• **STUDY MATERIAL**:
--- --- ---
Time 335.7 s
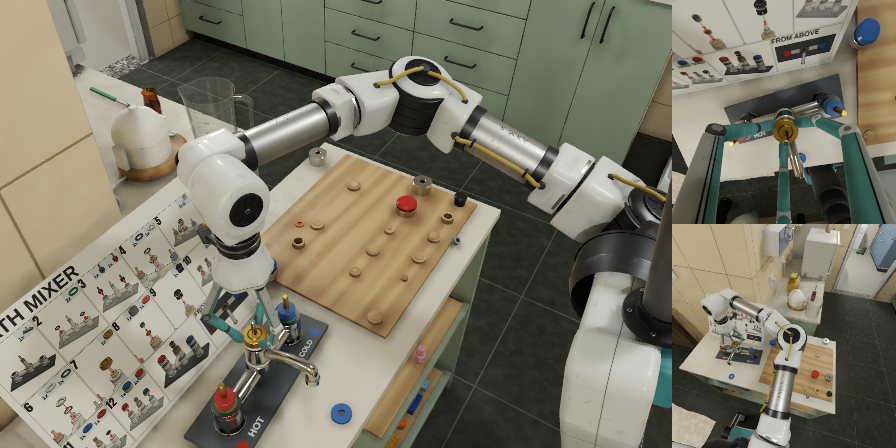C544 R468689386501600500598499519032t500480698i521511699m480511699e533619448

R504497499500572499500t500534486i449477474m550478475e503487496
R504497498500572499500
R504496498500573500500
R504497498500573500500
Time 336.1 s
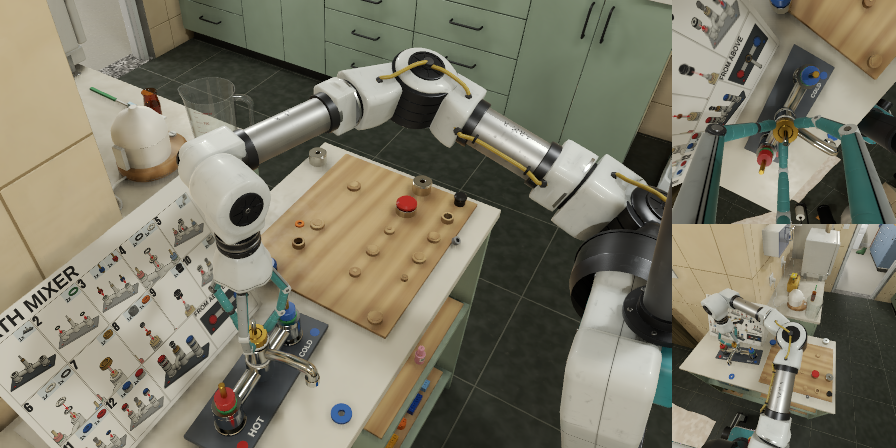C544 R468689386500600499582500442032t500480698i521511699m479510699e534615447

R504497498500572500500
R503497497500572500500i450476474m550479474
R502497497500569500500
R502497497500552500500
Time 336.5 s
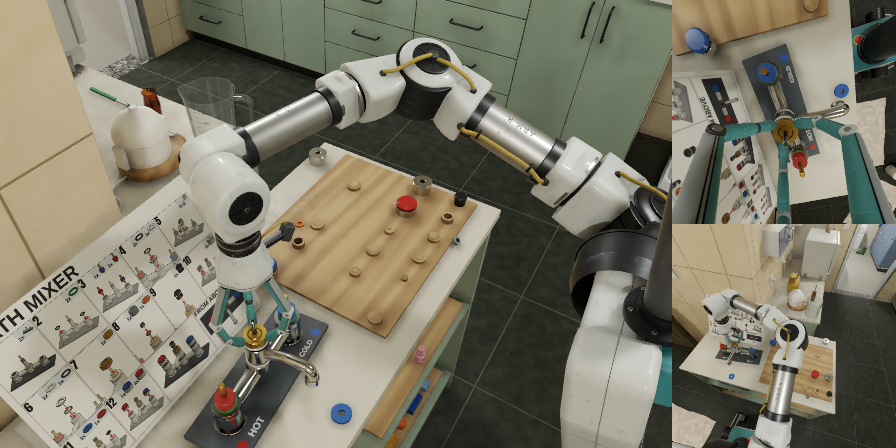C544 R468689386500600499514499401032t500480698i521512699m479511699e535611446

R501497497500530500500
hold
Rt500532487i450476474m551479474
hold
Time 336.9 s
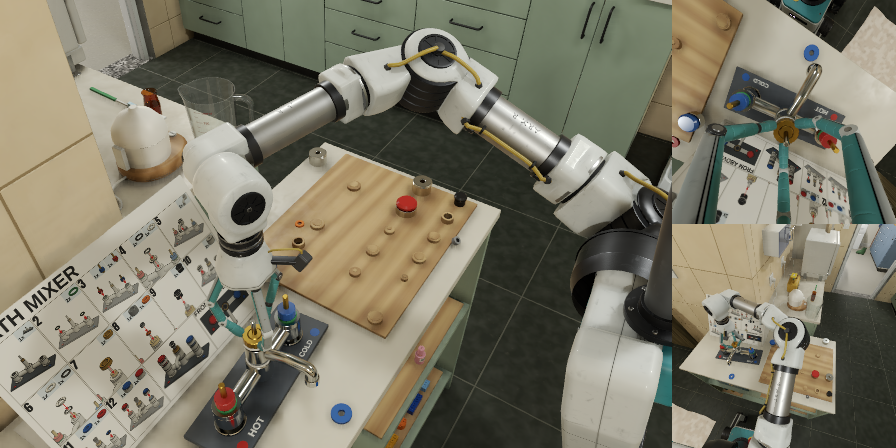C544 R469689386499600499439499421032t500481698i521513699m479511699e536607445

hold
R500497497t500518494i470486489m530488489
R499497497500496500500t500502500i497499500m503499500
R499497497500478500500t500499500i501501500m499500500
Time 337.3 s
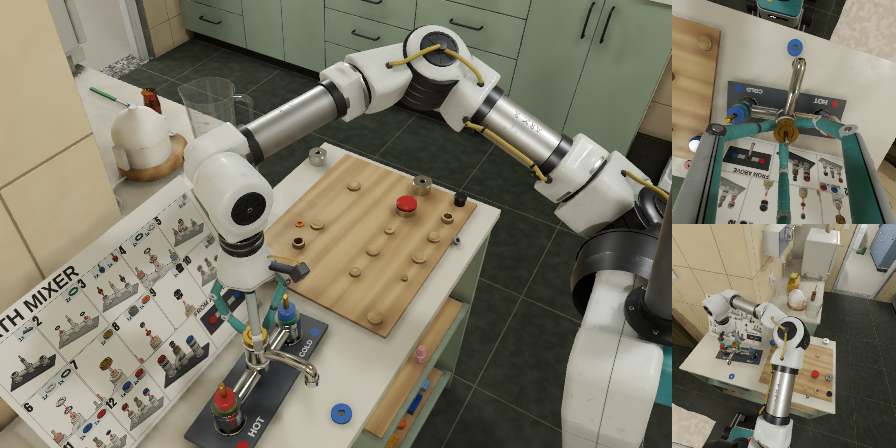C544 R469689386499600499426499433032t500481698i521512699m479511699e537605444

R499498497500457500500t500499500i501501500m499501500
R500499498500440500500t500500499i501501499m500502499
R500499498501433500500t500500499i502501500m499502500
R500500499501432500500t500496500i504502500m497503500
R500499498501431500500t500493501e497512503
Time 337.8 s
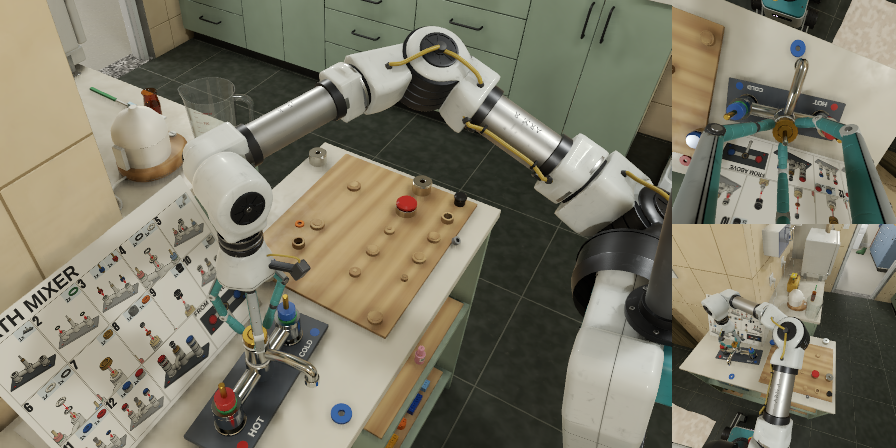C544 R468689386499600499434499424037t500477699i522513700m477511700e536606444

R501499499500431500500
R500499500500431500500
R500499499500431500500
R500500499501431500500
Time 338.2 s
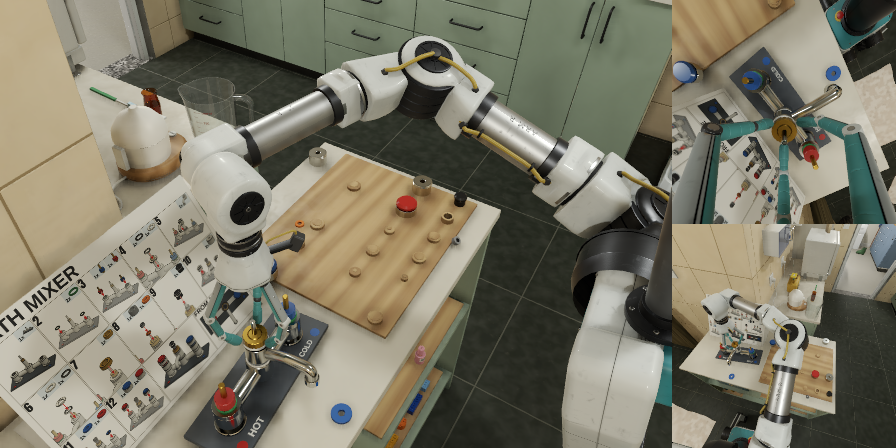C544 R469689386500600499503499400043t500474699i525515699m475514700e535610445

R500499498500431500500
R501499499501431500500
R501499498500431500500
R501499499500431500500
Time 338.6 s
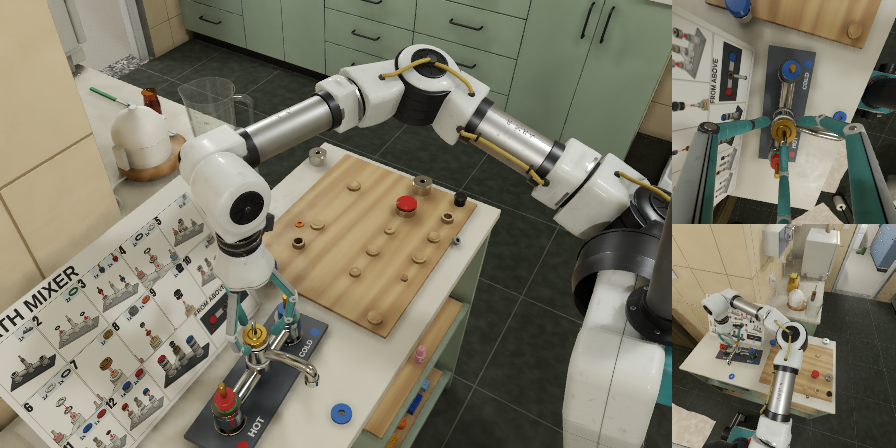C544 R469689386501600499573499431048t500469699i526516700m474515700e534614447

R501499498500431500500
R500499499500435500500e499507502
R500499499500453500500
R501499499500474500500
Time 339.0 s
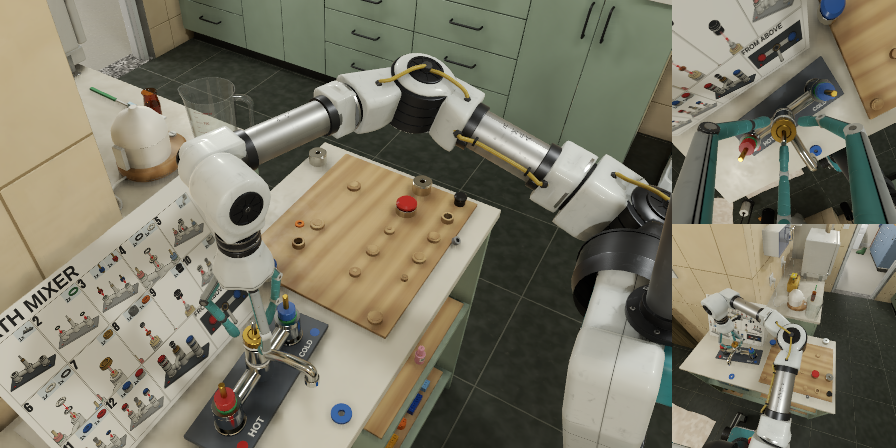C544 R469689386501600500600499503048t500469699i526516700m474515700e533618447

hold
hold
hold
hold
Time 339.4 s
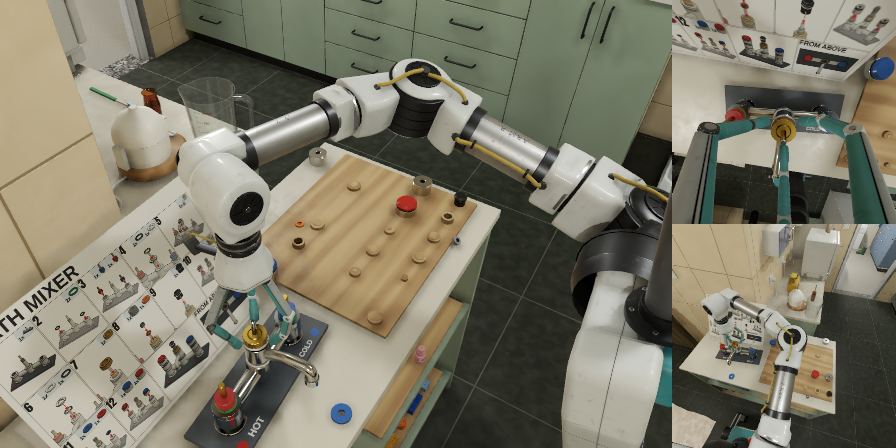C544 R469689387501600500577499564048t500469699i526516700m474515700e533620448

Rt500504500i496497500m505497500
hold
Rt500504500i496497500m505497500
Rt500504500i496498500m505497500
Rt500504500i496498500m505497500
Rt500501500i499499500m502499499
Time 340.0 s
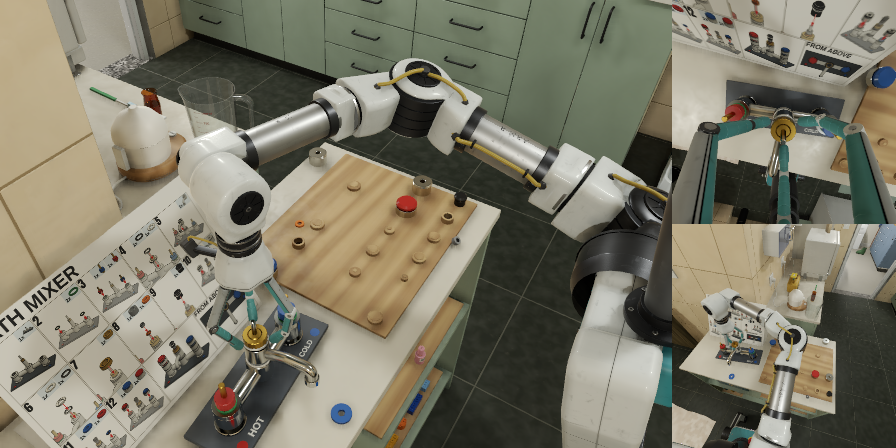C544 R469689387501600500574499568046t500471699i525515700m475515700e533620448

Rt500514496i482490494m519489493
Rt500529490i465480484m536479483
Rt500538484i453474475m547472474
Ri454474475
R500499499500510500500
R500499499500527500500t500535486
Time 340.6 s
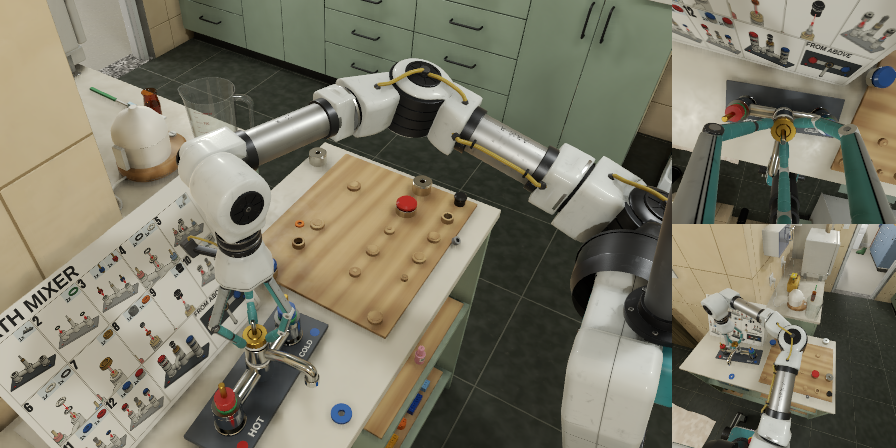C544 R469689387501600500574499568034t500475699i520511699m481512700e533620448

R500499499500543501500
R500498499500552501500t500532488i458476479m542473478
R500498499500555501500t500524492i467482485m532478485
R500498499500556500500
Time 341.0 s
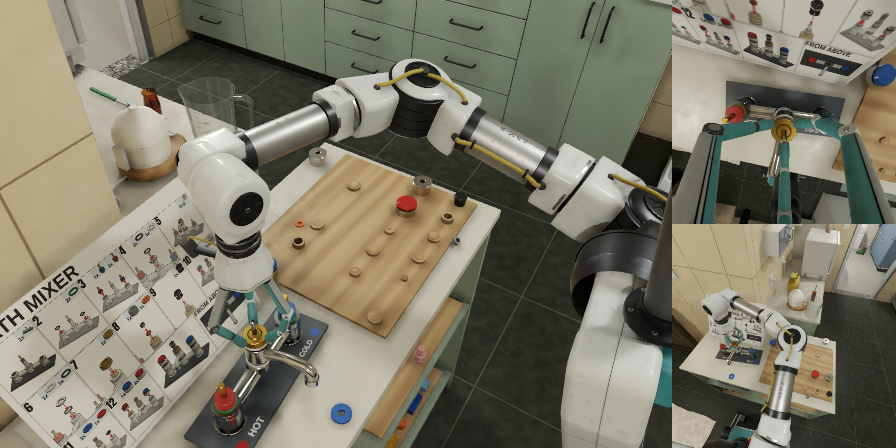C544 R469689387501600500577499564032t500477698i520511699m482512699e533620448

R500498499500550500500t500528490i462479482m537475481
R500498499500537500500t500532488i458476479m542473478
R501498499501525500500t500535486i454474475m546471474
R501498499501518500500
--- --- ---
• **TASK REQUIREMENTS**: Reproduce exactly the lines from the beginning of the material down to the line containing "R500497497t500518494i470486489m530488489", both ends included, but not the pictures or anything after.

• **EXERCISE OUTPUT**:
Time 335.7 s
C544 R468689386501600500598499519032t500480698i521511699m480511699e533619448

R504497499500572499500t500534486i449477474m550478475e503487496
R504497498500572499500
R504496498500573500500
R504497498500573500500
Time 336.1 s
C544 R468689386500600499582500442032t500480698i521511699m479510699e534615447

R504497498500572500500
R503497497500572500500i450476474m550479474
R502497497500569500500
R502497497500552500500
Time 336.5 s
C544 R468689386500600499514499401032t500480698i521512699m479511699e535611446

R501497497500530500500
hold
Rt500532487i450476474m551479474
hold
Time 336.9 s
C544 R469689386499600499439499421032t500481698i521513699m479511699e536607445

hold
R500497497t500518494i470486489m530488489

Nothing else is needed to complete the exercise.